Either a reflected meter or an incident meter can give you clues as to the best exposure.

The way you expose the film is ultimately up to your artistic expression. There has been much written about how to expose film but ultimately you must experiment and as you gain experience you may find that you use both a reflected and an incident both interior and exterior. If you want to know if your exposure is holding the sky you will want to use a reflected meter. If you want to know if you are burning out the pattern on a lampshade or picking up detail in a deep shadow use a reflected. If you want to know how much light is falling on a scene of mixed detail use an incident meter. These readings should be interpreted based on experience as to how the scene should look. Sometimes one might take an incident reading of the light falling on a face and decide to under expose the film for a dramatic effect.
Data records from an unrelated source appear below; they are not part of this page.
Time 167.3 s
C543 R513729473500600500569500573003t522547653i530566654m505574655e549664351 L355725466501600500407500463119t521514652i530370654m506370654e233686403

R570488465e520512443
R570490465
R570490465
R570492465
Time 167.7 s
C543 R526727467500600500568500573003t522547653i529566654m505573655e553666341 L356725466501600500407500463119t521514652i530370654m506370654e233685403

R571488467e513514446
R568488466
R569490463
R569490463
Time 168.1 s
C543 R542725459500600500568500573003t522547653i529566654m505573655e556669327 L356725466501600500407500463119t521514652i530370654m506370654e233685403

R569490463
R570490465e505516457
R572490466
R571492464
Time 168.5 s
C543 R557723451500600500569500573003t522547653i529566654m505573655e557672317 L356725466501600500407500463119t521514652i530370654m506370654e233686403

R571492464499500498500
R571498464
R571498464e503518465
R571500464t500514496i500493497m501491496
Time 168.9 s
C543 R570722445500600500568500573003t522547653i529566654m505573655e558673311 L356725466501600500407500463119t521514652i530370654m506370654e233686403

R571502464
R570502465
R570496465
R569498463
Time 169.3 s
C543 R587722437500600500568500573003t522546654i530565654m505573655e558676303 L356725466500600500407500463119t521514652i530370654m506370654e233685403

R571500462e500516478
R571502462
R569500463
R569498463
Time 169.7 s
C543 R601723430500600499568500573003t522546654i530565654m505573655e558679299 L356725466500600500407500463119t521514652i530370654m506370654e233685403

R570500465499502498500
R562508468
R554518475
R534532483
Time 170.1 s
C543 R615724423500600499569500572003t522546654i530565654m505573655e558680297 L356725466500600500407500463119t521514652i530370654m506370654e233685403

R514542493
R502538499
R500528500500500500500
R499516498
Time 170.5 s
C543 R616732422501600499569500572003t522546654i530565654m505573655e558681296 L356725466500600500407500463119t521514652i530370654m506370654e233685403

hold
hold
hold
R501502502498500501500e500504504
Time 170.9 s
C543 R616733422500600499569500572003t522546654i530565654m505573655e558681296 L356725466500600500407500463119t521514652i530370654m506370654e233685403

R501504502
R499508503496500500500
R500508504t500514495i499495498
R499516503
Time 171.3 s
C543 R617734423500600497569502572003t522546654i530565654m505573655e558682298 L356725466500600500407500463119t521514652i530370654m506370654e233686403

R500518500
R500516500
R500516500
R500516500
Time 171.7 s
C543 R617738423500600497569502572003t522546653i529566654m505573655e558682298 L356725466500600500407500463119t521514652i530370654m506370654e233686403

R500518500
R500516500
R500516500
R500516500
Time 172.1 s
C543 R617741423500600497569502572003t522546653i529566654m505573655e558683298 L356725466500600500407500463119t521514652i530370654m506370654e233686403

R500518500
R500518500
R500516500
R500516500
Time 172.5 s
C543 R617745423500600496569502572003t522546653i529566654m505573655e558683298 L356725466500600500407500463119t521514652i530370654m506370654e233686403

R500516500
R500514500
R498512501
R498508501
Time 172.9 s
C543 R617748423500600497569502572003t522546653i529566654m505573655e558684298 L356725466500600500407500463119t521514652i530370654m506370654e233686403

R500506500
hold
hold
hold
As examples: If the scene calls for an effect like a fugitive caught in a searchlight them maybe you want to over expose the face a little. If someone is standing silhouette against a sunset and the color of the sunset is desired then exposure using the reflected reading taken from the sky will be needed to made sure that the sky will not burn out to white in the scene. If a tiger is crouching in a shadow and you want the audience to see it you need to make sure that there is enough reflected light to lift his stripes out of the black of the shadows.

To answer your question about which to use outdoors reflected or incident; if the light is fairly flat then an incident meter will give you a fairly safe guide. If there is a lot of sky with color, reflections off water, deep shadows, etc. use your reflected meter to check that you aren?t loosing important detail.